Wednesday, August 2, 2017

Where is inreach?

"There is no inreach", tells me a FFB person. I was chatting about text-based learning, about my visceral desire to grow. "At the end of the day, I don't want sources, I want to read about emunah. Before you complain, ask, did you get everything there is to get from inspirational classes?"

This remark devastates me. This is lashon hara, evil speech, and no amount of classes on Shmirat HaLashon will explain how deeply such words wound. There is no inreach. I do not connect to spiritual classes. I have gone to women's talks for years and I liken them to cotton candy: sweet, inflated, empty calories. I leave them and I hunger for more, all the while regretting the time wasted away. When I learn a text in depth, when I grapple with it. when I have to work my brain cells, make connections, look words up, that's when I get the satisfaction of learning Torah.

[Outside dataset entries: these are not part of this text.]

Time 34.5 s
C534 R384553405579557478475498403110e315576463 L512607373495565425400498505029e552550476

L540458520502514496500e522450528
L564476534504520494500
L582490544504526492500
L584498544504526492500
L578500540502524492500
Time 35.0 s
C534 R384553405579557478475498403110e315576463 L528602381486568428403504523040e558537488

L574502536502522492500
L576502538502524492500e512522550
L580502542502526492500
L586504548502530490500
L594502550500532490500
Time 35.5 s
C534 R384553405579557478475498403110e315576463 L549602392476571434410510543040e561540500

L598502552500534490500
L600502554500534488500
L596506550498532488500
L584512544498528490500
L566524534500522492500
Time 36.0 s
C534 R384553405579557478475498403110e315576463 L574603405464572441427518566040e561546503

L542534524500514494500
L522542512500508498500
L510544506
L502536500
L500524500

The SEED boys are in town for the past week. My boys have been going to shul to learn with them. On erev Tisha BeAv my 11 yo came back beaming after learning for hours. He has started his bar mitzvah parsha prep. This brought tears to my eyes: in six years of homeschooling, this is FIRST TIME that someone who is not his parent and who is not getting paid, learned with him what he wanted to learn. I did not think it will be like that. I thought there will be people (rabbis? fathers? bachirim? older gentlemen?) who would hear of our homeschooling journey, see that we are baalei teshuva, see that we do not have skills, just see an interested kid, and help him out. He came home glowing. The boy who was learning with him did not care that he has anxiety, that he might not have skills of a 6th grader, that he was rejected by two schools... He was here to learn with the boys and here was a boy, ready to learn.

On Tisha BeAv proper, I encountered this statement from Gemara:

It was apropos for our situation: please learn with me! Please make time. Please find energy. Please do it as a chesed. Please get me to the level where I can learn on my own. It is taught as one of the causes of the Destruction. Yet I have not seen anyone talk about it. Perhaps it is painful to wonder what is to become of all the baalei teshuva, the ones who know just enough to be observant on the outside, yet do not get the life-sustaining gift of in-depth learning.

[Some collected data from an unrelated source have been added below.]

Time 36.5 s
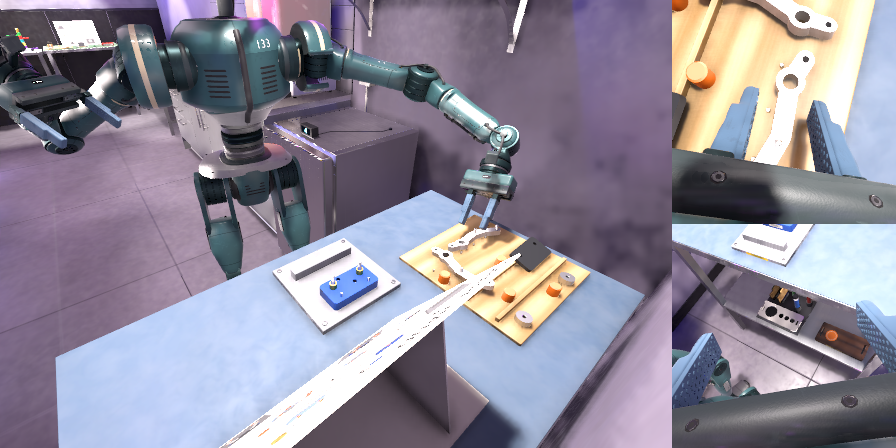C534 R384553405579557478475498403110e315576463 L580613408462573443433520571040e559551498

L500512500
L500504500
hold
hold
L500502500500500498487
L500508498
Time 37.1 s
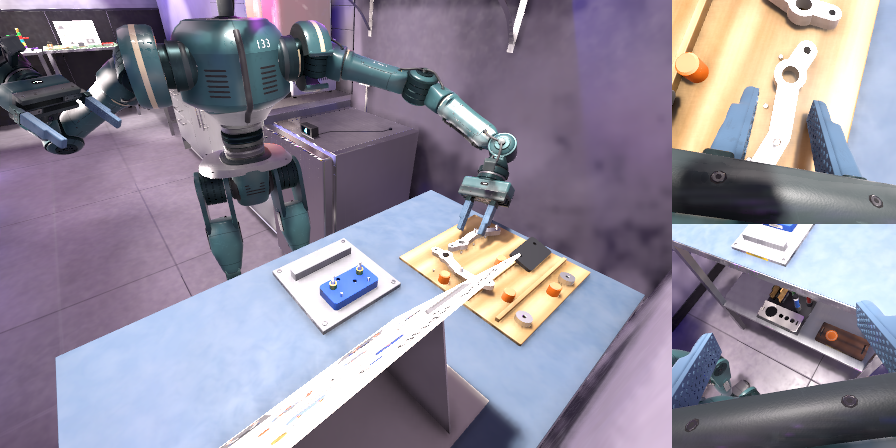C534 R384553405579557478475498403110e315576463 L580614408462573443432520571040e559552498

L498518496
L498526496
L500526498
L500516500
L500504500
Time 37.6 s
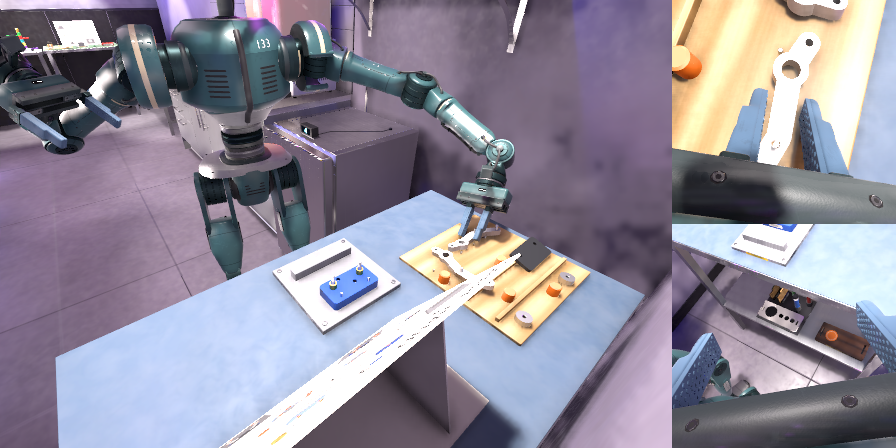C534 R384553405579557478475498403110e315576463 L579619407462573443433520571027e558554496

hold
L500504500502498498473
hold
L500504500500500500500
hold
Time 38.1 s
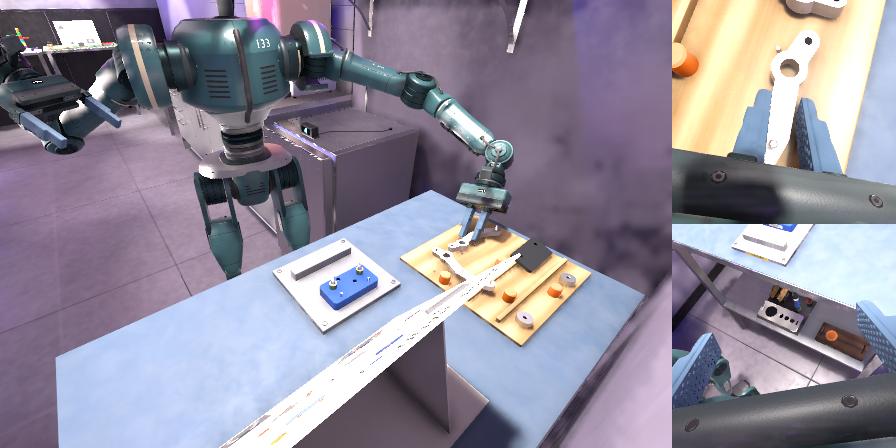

In Lech lecha, when Avram goes to Canaan, he brings with him "all the souls that they made in Haran". A classic interpretation of those souls is all the people whom Avram taught about G-d. Yet this is the only mention that we have of them. Where are they? Presumably, they did not stick around. Maybe, just maybe, despite Avram's efforts at hospitality, he was really holding out for his biological son. Maybe there was no inreach, and the believers slowly, yet inevitably, left.

What is to become of the baal teshuva movement? What is to become of all those who do not have an established network of relatives and rebbeim to plug into? What is to become of those who thirst for more, yet are so misunderstood by those enjoying the privileges of being "on the inside"? What is there to tell that just because you have been frum for years, there is still no family to have you over for a Pesach seder? That all divrei Torah at that seder are on you (and your husband who is working overtime so he can have Seder off)? I know that plenty of those who have come to Orthodox Judaism on their own are afraid to admit the gulf of ignorance beyond browsing halachot on Aish or emailing rabbis at OU. They read English side of the siddur, hoping that nobody notices. They read the Hebrew side, but it might as well be in Chinese. They put their kids in school, hoping that someone out there will teach them and they will be able to do more. Those parents still cannot review Chumash with their kids, let alone Gemara.

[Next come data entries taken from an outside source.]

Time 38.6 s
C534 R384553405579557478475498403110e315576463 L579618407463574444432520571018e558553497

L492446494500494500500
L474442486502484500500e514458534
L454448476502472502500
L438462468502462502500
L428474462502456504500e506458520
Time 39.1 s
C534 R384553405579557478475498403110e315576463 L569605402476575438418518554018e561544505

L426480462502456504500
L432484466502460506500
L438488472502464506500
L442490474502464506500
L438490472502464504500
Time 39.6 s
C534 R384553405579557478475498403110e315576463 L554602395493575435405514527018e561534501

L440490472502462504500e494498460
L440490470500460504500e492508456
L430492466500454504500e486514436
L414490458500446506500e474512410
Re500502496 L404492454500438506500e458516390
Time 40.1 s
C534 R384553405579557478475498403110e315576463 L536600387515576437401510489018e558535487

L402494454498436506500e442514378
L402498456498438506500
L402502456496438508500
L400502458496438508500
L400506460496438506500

We talk and talk about how Torah learning is important. Well, let's learn some Torah. And if you are able to teach, let's teach some Torah lishma.


2 comments:

  1. Interesting thoughts... In my experience, large baal teshuva communities do have some framework for technical skills-based growth for baalei teshuva -- both in Passaic (where we live now), in Atlanta (where we used to live) and I've heard of similar things in Brooklyn and Baltimore. These programs, at least in my experience, do open up the world of learning quite well for the baal teshuva, certainly on the level where they can review the gemara kids are doing in school until the advanced stages.

    However, such programs are geared towards adults, not for kids.